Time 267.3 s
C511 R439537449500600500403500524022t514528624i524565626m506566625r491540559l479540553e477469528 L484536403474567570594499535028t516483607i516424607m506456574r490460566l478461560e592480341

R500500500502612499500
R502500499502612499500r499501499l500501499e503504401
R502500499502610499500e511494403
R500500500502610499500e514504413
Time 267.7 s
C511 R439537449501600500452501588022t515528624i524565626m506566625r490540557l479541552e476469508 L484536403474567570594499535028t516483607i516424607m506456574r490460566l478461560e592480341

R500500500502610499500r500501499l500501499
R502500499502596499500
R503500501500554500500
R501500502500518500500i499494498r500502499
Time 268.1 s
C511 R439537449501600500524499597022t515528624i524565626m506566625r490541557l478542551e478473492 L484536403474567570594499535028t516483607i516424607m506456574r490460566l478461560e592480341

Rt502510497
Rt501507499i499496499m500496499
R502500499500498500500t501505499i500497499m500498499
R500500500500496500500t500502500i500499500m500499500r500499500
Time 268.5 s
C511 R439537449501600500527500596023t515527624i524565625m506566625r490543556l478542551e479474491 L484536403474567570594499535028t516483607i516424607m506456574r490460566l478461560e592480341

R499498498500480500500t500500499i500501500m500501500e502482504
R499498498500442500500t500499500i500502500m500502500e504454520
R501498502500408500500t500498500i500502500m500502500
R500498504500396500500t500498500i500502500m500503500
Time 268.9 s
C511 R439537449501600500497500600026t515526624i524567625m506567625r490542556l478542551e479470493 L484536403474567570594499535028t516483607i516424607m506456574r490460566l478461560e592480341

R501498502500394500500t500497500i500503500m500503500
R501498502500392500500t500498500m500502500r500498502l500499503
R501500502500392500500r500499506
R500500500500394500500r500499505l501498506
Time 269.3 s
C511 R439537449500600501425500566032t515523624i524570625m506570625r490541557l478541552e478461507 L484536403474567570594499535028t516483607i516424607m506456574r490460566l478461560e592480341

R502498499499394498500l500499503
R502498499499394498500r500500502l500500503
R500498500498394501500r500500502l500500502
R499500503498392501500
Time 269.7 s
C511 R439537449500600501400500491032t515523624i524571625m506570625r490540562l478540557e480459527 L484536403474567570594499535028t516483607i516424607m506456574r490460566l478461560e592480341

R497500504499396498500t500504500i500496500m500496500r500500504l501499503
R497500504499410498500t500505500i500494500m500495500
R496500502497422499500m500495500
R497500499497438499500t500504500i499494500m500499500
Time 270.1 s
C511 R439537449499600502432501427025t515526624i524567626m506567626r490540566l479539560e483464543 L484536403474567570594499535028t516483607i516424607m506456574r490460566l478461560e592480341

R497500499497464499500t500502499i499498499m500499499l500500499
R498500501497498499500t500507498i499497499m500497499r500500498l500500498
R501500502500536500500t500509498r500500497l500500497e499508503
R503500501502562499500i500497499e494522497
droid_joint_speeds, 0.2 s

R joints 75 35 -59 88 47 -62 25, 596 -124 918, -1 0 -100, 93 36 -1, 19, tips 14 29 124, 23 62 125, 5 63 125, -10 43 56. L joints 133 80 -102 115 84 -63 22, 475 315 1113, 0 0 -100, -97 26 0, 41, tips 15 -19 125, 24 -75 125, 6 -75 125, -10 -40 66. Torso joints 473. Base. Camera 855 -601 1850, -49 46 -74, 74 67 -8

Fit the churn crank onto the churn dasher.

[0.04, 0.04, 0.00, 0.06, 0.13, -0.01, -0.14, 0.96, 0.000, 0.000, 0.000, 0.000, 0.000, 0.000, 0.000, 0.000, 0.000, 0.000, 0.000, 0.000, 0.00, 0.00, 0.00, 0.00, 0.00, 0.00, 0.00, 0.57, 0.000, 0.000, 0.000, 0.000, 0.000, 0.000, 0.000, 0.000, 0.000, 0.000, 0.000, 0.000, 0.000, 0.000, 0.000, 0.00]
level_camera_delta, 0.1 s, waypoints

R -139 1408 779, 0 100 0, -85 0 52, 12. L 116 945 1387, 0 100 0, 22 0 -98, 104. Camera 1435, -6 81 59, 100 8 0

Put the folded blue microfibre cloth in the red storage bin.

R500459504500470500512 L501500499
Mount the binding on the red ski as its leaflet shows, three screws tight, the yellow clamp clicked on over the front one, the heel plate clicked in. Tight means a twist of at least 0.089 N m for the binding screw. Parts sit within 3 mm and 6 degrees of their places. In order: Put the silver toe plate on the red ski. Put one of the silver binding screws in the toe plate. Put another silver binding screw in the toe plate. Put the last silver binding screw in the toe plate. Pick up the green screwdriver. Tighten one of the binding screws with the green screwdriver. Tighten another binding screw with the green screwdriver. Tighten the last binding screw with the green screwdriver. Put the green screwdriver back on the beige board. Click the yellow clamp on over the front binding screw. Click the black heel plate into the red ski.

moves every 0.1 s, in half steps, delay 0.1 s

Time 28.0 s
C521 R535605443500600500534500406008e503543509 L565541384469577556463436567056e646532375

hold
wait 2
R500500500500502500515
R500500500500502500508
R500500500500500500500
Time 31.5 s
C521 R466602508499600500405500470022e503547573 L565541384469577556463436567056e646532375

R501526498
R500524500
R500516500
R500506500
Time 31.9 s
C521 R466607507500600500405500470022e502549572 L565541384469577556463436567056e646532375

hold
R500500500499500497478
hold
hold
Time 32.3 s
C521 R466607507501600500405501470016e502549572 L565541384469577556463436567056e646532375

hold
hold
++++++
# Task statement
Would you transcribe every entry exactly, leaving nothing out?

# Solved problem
Time 267.3 s
C511 R439537449500600500403500524022t514528624i524565626m506566625r491540559l479540553e477469528 L484536403474567570594499535028t516483607i516424607m506456574r490460566l478461560e592480341

R500500500502612499500
R502500499502612499500r499501499l500501499e503504401
R502500499502610499500e511494403
R500500500502610499500e514504413
Time 267.7 s
C511 R439537449501600500452501588022t515528624i524565626m506566625r490540557l479541552e476469508 L484536403474567570594499535028t516483607i516424607m506456574r490460566l478461560e592480341

R500500500502610499500r500501499l500501499
R502500499502596499500
R503500501500554500500
R501500502500518500500i499494498r500502499
Time 268.1 s
C511 R439537449501600500524499597022t515528624i524565626m506566625r490541557l478542551e478473492 L484536403474567570594499535028t516483607i516424607m506456574r490460566l478461560e592480341

Rt502510497
Rt501507499i499496499m500496499
R502500499500498500500t501505499i500497499m500498499
R500500500500496500500t500502500i500499500m500499500r500499500
Time 268.5 s
C511 R439537449501600500527500596023t515527624i524565625m506566625r490543556l478542551e479474491 L484536403474567570594499535028t516483607i516424607m506456574r490460566l478461560e592480341

R499498498500480500500t500500499i500501500m500501500e502482504
R499498498500442500500t500499500i500502500m500502500e504454520
R501498502500408500500t500498500i500502500m500502500
R500498504500396500500t500498500i500502500m500503500
Time 268.9 s
C511 R439537449501600500497500600026t515526624i524567625m506567625r490542556l478542551e479470493 L484536403474567570594499535028t516483607i516424607m506456574r490460566l478461560e592480341

R501498502500394500500t500497500i500503500m500503500
R501498502500392500500t500498500m500502500r500498502l500499503
R501500502500392500500r500499506
R500500500500394500500r500499505l501498506
Time 269.3 s
C511 R439537449500600501425500566032t515523624i524570625m506570625r490541557l478541552e478461507 L484536403474567570594499535028t516483607i516424607m506456574r490460566l478461560e592480341

R502498499499394498500l500499503
R502498499499394498500r500500502l500500503
R500498500498394501500r500500502l500500502
R499500503498392501500
Time 269.7 s
C511 R439537449500600501400500491032t515523624i524571625m506570625r490540562l478540557e480459527 L484536403474567570594499535028t516483607i516424607m506456574r490460566l478461560e592480341

R497500504499396498500t500504500i500496500m500496500r500500504l501499503
R497500504499410498500t500505500i500494500m500495500
R496500502497422499500m500495500
R497500499497438499500t500504500i499494500m500499500
Time 270.1 s
C511 R439537449499600502432501427025t515526624i524567626m506567626r490540566l479539560e483464543 L484536403474567570594499535028t516483607i516424607m506456574r490460566l478461560e592480341

R497500499497464499500t500502499i499498499m500499499l500500499
R498500501497498499500t500507498i499497499m500497499r500500498l500500498
R501500502500536500500t500509498r500500497l500500497e499508503
R503500501502562499500i500497499e494522497
droid_joint_speeds, 0.2 s

R joints 75 35 -59 88 47 -62 25, 596 -124 918, -1 0 -100, 93 36 -1, 19, tips 14 29 124, 23 62 125, 5 63 125, -10 43 56. L joints 133 80 -102 115 84 -63 22, 475 315 1113, 0 0 -100, -97 26 0, 41, tips 15 -19 125, 24 -75 125, 6 -75 125, -10 -40 66. Torso joints 473. Base. Camera 855 -601 1850, -49 46 -74, 74 67 -8

Fit the churn crank onto the churn dasher.

[0.04, 0.04, 0.00, 0.06, 0.13, -0.01, -0.14, 0.96, 0.000, 0.000, 0.000, 0.000, 0.000, 0.000, 0.000, 0.000, 0.000, 0.000, 0.000, 0.000, 0.00, 0.00, 0.00, 0.00, 0.00, 0.00, 0.00, 0.57, 0.000, 0.000, 0.000, 0.000, 0.000, 0.000, 0.000, 0.000, 0.000, 0.000, 0.000, 0.000, 0.000, 0.000, 0.000, 0.00]
level_camera_delta, 0.1 s, waypoints

R -139 1408 779, 0 100 0, -85 0 52, 12. L 116 945 1387, 0 100 0, 22 0 -98, 104. Camera 1435, -6 81 59, 100 8 0

Put the folded blue microfibre cloth in the red storage bin.

R500459504500470500512 L501500499
Mount the binding on the red ski as its leaflet shows, three screws tight, the yellow clamp clicked on over the front one, the heel plate clicked in. Tight means a twist of at least 0.089 N m for the binding screw. Parts sit within 3 mm and 6 degrees of their places. In order: Put the silver toe plate on the red ski. Put one of the silver binding screws in the toe plate. Put another silver binding screw in the toe plate. Put the last silver binding screw in the toe plate. Pick up the green screwdriver. Tighten one of the binding screws with the green screwdriver. Tighten another binding screw with the green screwdriver. Tighten the last binding screw with the green screwdriver. Put the green screwdriver back on the beige board. Click the yellow clamp on over the front binding screw. Click the black heel plate into the red ski.

moves every 0.1 s, in half steps, delay 0.1 s

Time 28.0 s
C521 R535605443500600500534500406008e503543509 L565541384469577556463436567056e646532375

hold
wait 2
R500500500500502500515
R500500500500502500508
R500500500500500500500
Time 31.5 s
C521 R466602508499600500405500470022e503547573 L565541384469577556463436567056e646532375

R501526498
R500524500
R500516500
R500506500
Time 31.9 s
C521 R466607507500600500405500470022e502549572 L565541384469577556463436567056e646532375

hold
R500500500499500497478
hold
hold
Time 32.3 s
C521 R466607507501600500405501470016e502549572 L565541384469577556463436567056e646532375

hold
hold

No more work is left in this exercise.